BRONCHIECTASIS IN CHILDREN WITH PCD: MPA (MAIN PULMONARY ARTERY) AND MPA-TO-AA RATIO AS MARKERS OF DISEASE SEVERITY
DOI:
https://doi.org/10.55519/JAMC-02-13307Abstract
Objective
Lung function in primary ciliary dyskinesia becomes abnormal from an early age and doing any lung function test in the first few years of life requires a child's cooperation which can be difficult. HRCT is done every few years to monitor lung structure. We aimed to look at the relationship of bronchiectasis with the size of MPA (main pulmonary artery) and MPA-to-AA (ascending aorta) ratio. This can be used as an additional disease marker when assessing CT chest.
Methods
This was a retrospective analysis of CT chest measurements in children with confirmed PCD, followed up at our centre between 2008-2020. Diameters of the main pulmonary artery, ascending and descending aorta were measured at predetermined reference points. The scans were independently analysed by two radiologists. CT chest contrast images were obtained on a 64 slice- Discovery CT750 HD, GE Healthcare medical system. Bronchiectasis was graded using the Modified Reiff scoring method.
Results
38 measurements from 26 patients were taken into consideration to assess the relationship between MPA diameter, MPA: Ascending aorta and bronchiectasis. There was a positive correlation between the age-adjusted MPA-to-AA ratio and severe bronchiectasis (r=0.59, p=0.47).

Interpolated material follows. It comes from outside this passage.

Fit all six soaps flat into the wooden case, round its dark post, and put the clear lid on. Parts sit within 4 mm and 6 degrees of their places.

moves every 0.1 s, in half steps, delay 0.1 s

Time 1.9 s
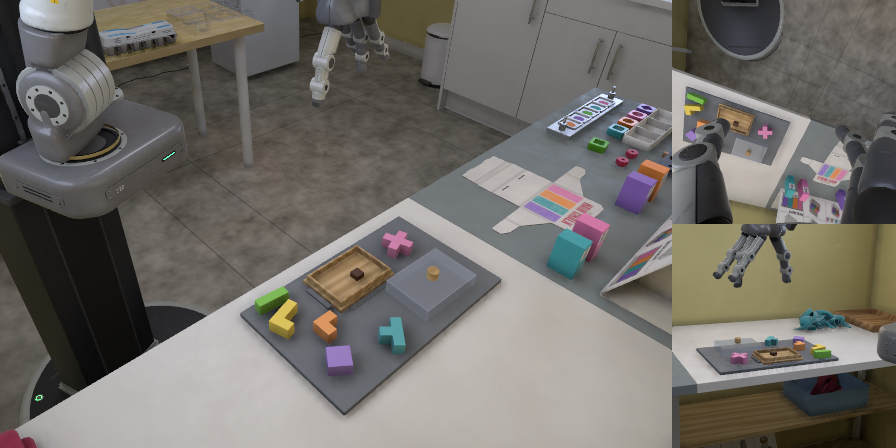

Children without bronchiectasis had an inverse correlation with MPA-to-AA ratio (r= -0.28, p=0.16). MPA diameter was positively related to both severe (r=0.59, p=0.06) and no bronchiectasis (r=0.91, p=0.01). There was a disproportionate age-dependent increase in the size of MPA in children who had multiple scans once bronchiectasis progressed from mild to severe.
Conclusions
This is a pioneer study looking at CT chest markers like MPA (diameter) and MPA-to-AA ratio in children with PCD and their relevance to the severity of bronchiectasis. An elevated MPA-to-AA ratio can be used as a marker of severe bronchiectasis however MPA diameter on its own has limited value in differentiating mild from severe bronchiectasis.